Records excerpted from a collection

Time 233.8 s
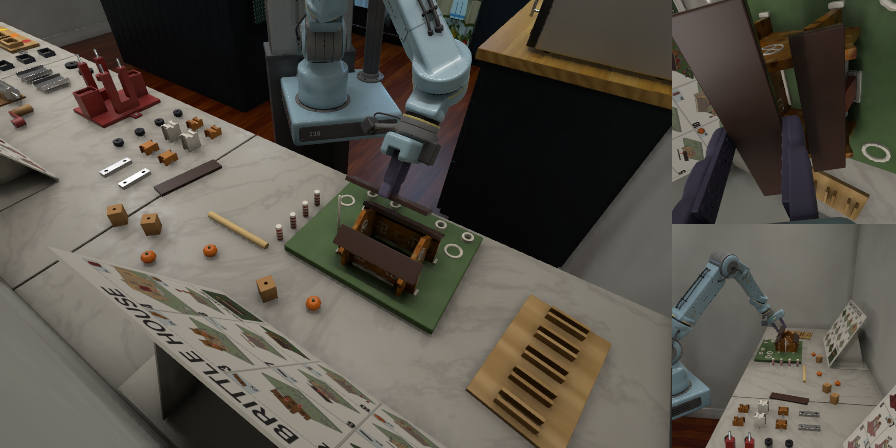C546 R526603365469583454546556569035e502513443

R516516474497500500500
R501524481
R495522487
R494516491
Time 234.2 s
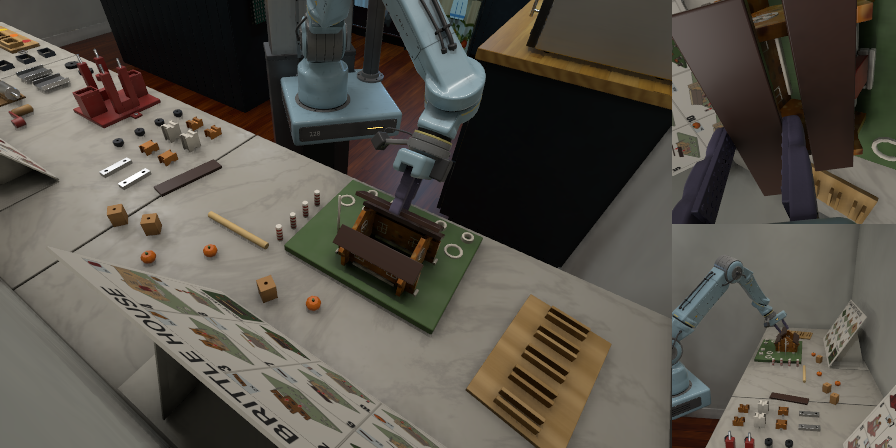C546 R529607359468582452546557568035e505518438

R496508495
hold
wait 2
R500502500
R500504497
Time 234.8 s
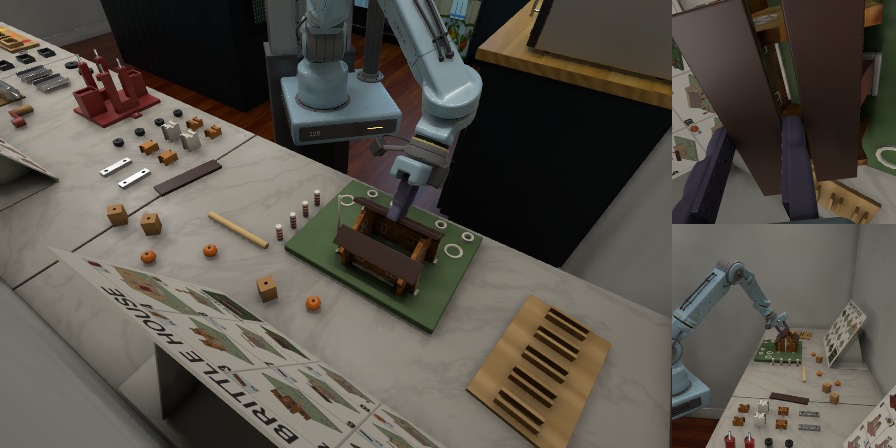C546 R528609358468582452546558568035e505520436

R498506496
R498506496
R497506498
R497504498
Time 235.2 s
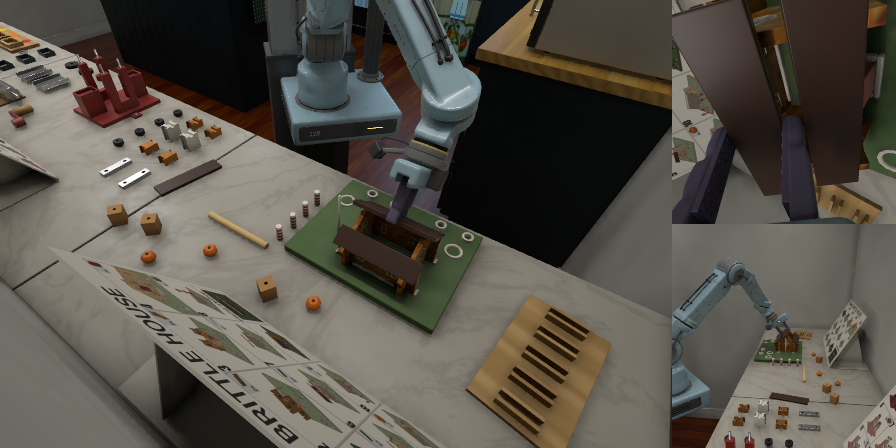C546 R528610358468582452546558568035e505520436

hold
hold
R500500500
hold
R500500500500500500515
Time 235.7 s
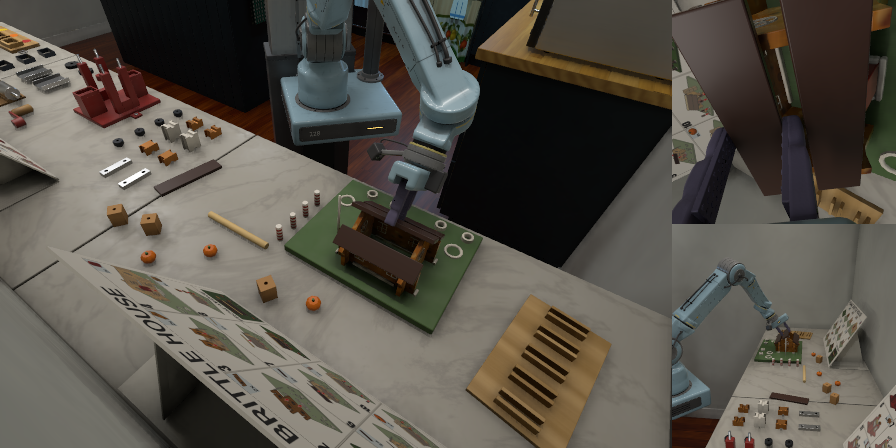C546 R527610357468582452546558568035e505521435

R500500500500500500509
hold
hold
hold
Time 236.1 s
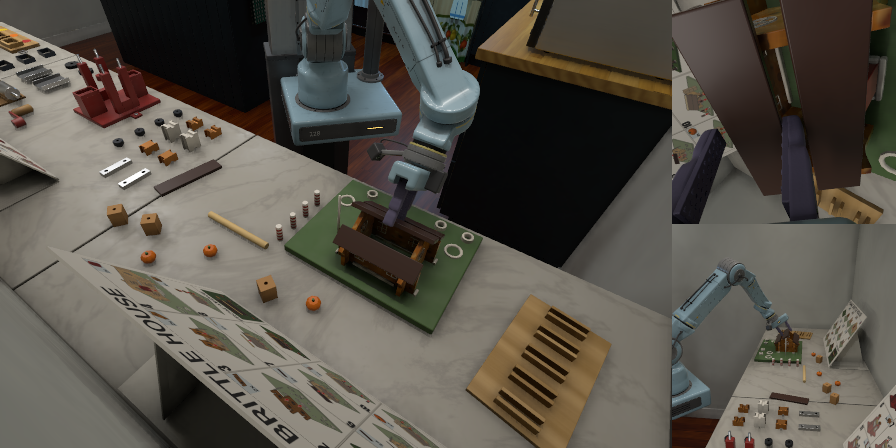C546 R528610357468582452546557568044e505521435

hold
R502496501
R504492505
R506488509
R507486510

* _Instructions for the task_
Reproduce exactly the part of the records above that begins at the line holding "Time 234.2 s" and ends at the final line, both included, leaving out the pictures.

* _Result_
Time 234.2 s
C546 R529607359468582452546557568035e505518438

R496508495
hold
wait 2
R500502500
R500504497
Time 234.8 s
C546 R528609358468582452546558568035e505520436

R498506496
R498506496
R497506498
R497504498
Time 235.2 s
C546 R528610358468582452546558568035e505520436

hold
hold
R500500500
hold
R500500500500500500515
Time 235.7 s
C546 R527610357468582452546558568035e505521435

R500500500500500500509
hold
hold
hold
Time 236.1 s
C546 R528610357468582452546557568044e505521435

hold
R502496501
R504492505
R506488509
R507486510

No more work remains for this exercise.